It is open even for $f(n)=\sqrt{n}$. Erdős offered \$500 for a proof but only \$250 for a counterexample. This fails (even with $f(n)\gg n$) if the graph has chromatic number $\aleph_1$ (see [111]).

OPEN - $100

Let $Q_n$ be the $n$-dimensional hypercube graph (so that $Q_n$ has $2^n$ vertices and $n2^{n-1}$ edges). Is it true that every subgraph of $Q_n$ with
\[\geq \left(\frac{1}{2}+o(1)\right)n2^{n-1}\]
many edges contains a $C_4$?

The best known result is due to Balogh, Hu, Lidicky, and Liu [BHLL14], who proved that $0.6068 n2^{n-1}$ edges suffice.

A similar question can be asked for other even cycles.

See also [666] and the entry in the graphs problem collection.

OPEN - $500

Does every set of $n$ distinct points in $\mathbb{R}^2$ determine $\gg n/\sqrt{\log n}$ many distinct distances?

A $\sqrt{n}\times\sqrt{n}$ integer grid shows that this would be the best possible. Nearly solved by Guth and Katz [GuKa15] who proved that there are always $\gg n/\log n$ many distinct distances.

A stronger form (see [604]) may be true: is there a single point which determines $\gg n/\sqrt{\log n}$ distinct distances, or even $\gg n$ many such points, or even that this is true averaged over all points.

See also [661].

OPEN - $500

Does every set of $n$ distinct points in $\mathbb{R}^2$ contain at most $n^{1+O(1/\log\log n)}$ many pairs which are distance 1 apart?

The unit distance problem. In [Er94b] Erdős dates this conjecture to 1946.

This would be the best possible, as is shown by a set of lattice points. It is easy to show that there are $O(n^{3/2})$ many such pairs. The best known upper bound is $O(n^{4/3})$, due to Spencer, Szemerédi, and Trotter [SST84]. In [Er83c] and [Er85] Erdős offers \$250 for an upper bound of the form $n^{1+o(1)}$.

Part of the difficulty of this problem is explained by a result of Valtr (see [Sz16]), who constructed a metric on $\mathbb{R}^2$ and a set of $n$ points with $\gg n^{4/3}$ unit distance pairs (with respect to this metric). The methods of the upper bound proof of Spencer, Szemerédi, and Trotter [SST84] generalise to include this metric. Therefore to prove an upper bound better than $n^{4/3}$ some special feature of the Euclidean metric must be exploited.

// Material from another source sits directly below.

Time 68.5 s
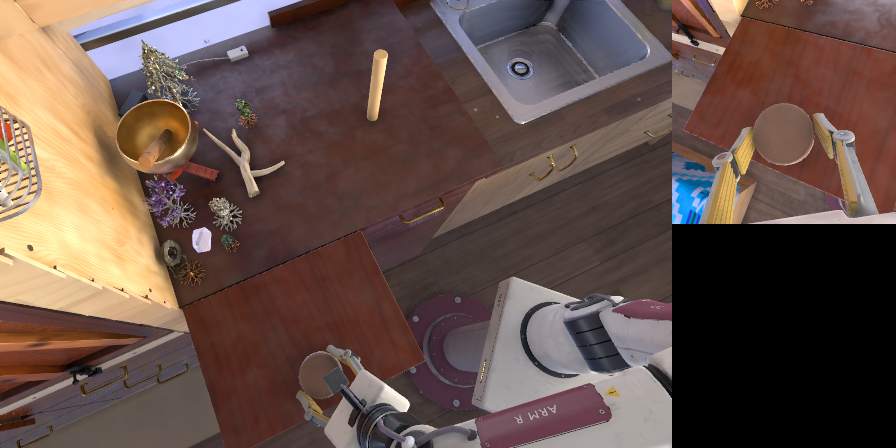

See a survey by Szemerédi [Sz16] for further background and related results.

SOLVED

If $n$ distinct points in $\mathbb{R}^2$ form a convex polygon then they determine at least $\lfloor \frac{n+1}{2}\rfloor$ distinct distances.

Solved by Altman [Al63]. The stronger variant that says there is one point which determines at least $\lfloor \frac{n+1}{2}\rfloor$ distinct distances is still open. Fishburn in fact conjectures that if $R(x)$ counts the number of distinct distances from $x$ then
\[\sum_{x\in A}R(x) \geq \binom{n}{2}.\]

Szemerédi conjectured (see [Er97e]) that this stronger variant remains true if we only assume that no three points are on a line, and proved this with the weaker bound of $n/3$.

See also [660].

SOLVED

Suppose $n$ points in $\mathbb{R}^2$ determine a convex polygon and the set of distances between them is $\{u_1,\ldots,u_t\}$. Suppose $u_i$ appears as the distance between $f(u_i)$ many pairs of points. Then
\[\sum_i f(u_i)^2 \ll n^3.\]

SOLVED - $500

Let $x_1,\ldots,x_n\in\mathbb{R}^2$ determine the set of distances $\{u_1,\ldots,u_t\}$. Suppose $u_i$ appears as the distance between $f(u_i)$ many pairs of points. Then for all $\epsilon>0$
\[\sum_i f(u_i)^2 \ll_\epsilon n^{3+\epsilon}.\]

OPEN

If $n$ points in $\mathbb{R}^2$ form a convex polygon then there are $O(n)$ many pairs which are distance $1$ apart.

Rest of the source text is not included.